Thursday, March 23, 2017

BlackBerry Introduces Privacy Shade and Other Updates...admits BB10 is dying

As BlackBerry fully adopts Android as its operating system, the company is bringing the security features it is renowned for to an OS with a dubious track record when it comes to security. This includes regular updates as well as introducing new apps, which address security and privacy issues. The roll-out of the March security updates come after the introduction of the new KEYone phone at MWC 2017 in Barcelona. This month there is a new app called Privacy Shade, along with additional updates to the existing line of applications.
On the company blog, Michael Clewley, Director of Software Product Management, says:
“Privacy Shade will let you read emails, messages and personal content at any time without worrying about snoopers, even if someone is looking over your shoulder. The app allows you to view private information in public places — like on the train or in a restaurant — by obscuring the parts of the screen that you’re not actively viewing or using, while still allowing you to interact with the obscured parts.”
While worrying about people looking over your shoulder might seem a bit paranoid, visual hacking is a serious problem. It’s one that has led PC, monitor and screen protector manufacturers to come up with solutions to address this issue. With Privacy Shade, BlackBerry has created an app that prevents anyone around you from easily seeing what is on your screen. The concept is actually quite ingenious. Privacy Shade lets you control the area of the screen you are viewing and block out everything else, while still allowing you to interact with the entire screen.
When you turn the BlackBerry Privacy Shade app on, you adjust the transparency of the shade depending on the lighting condition of where you happen to be. Once you make the adjustment, the app exposes the area you are reading or typing in, leaving everything else dark.
The other updates to Blackberry’s Android operating system include a new version of BlackBerry Hub that adds dual-SIM support for BlackBerry smartphones, as well as new features for Kik and Telegram, Android Wear Notifications, Contacts, and DTEK. Kik and Telegram are popular messaging services for mobile devices, and with the update, users can enable auto cc: or bcc: when sending a message. And according to Clewley, the settings can be applied to individual accounts.
Android Wear Notifications, which is in beta, will let you read and delete Hub items via Android Wear devices with Hub+ notifications.
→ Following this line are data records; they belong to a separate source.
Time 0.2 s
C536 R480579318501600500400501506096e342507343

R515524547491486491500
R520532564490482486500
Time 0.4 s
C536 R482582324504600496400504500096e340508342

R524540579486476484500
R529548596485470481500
Another feature has been added finding and linking duplicate contacts to get rid of the clutter. As for DTEK, BlackBerry’s security monitoring app, users will receive a notification if an OS Integrity issue has been detected.
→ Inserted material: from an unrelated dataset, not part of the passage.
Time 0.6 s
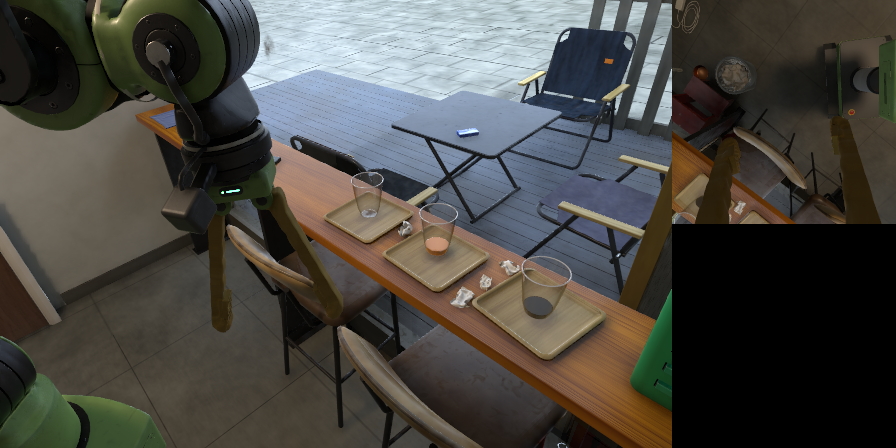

But in a rather unfortunate twist, BlackBerry has finally acknowledged problems with the much-delayed 10.3.3 update to BlackBerry 10 that users began to receive late last year.
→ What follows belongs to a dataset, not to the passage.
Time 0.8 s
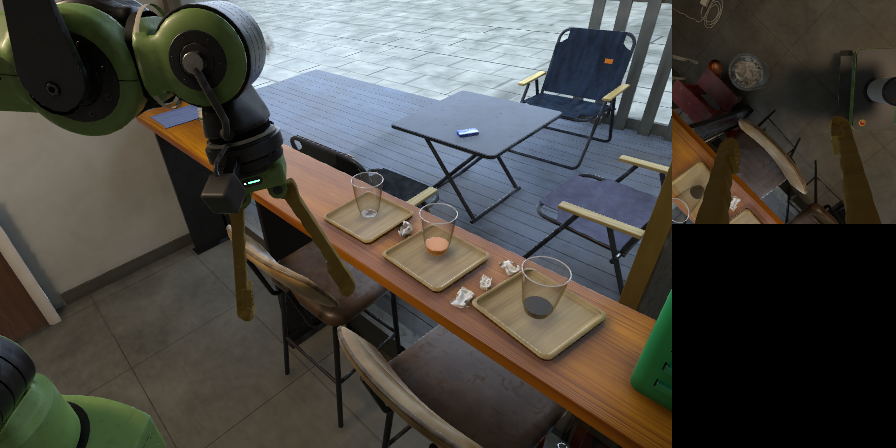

In September 2015, as it announced the company’s first Android device, BlackBerry CEO John Chen promised that its home grown BB10 platform wasn’t dead. It had last received an update with new features in February 2015. Chen explained that BB10 users would receive two further "platform updates focused on security and privacy enhancements", the first coming in March 2016.
That was a way of saying that the BB10 platform was going into maintenance mode, and users shouldn’t expect any new features. As we explained, the Qt-based Cascades development environment needed significant investment to bring it up to date, and BB10 devices sales didn’t justify it. Since then BlackBerry Mobile has been created as a software and licensing unit, with partners, principally TCL, handling the design, marketing and logistics of selling BlackBerry-branded phones.
The promised update, which qualified for US National Information Assurance Partnership (NIAP) certification, only rolled out in December, and only initially for US users. (UK devices began to receive 10.3.3 last month.)
But even though 10.3.3 didn’t contain any new features, it has caused users problems, BlackBerry acknowledges in a release note. These include:
  • Slow/poor performance
  • Menu items missing or slow to respond
  • Device temperature warmer than usual
  • Applications not opening
  • [The device being] unable to connect to wireless networks


The advice? Walk away from your BlackBerry for 24 hours!
Users aren’t impressed, partly because it was typical for users to expect a “settling in” period after a fresh install, and partly because it doesn’t acknowledge that 10.3.3 has brought new problems.
Alas, the problems are compounded by other evidence of decay in the BB10 world. For users to backup their mission critical phone logs, or migrate them to another device, BlackBerry’s desktop software Link needs to be used. But the combination of BlackBerry Link and 10.3.3 works only erratically, or not at all, with Windows 10 and Mac OS Sierra, and there’s no indication it will ever receive an update. To keep backing up that vital data, users need to keep their phone on 10.3.2 and an older version of Mac or Windows: preferably both.
Two years ago BlackBerry’s enterprise chief told us the company had “left people behind” in its migration to BB10 in 2013. Internal network data showed that millions were clinging to their older BlackBerry devices. Now it’s BB10 user’s turn to be left behind, too.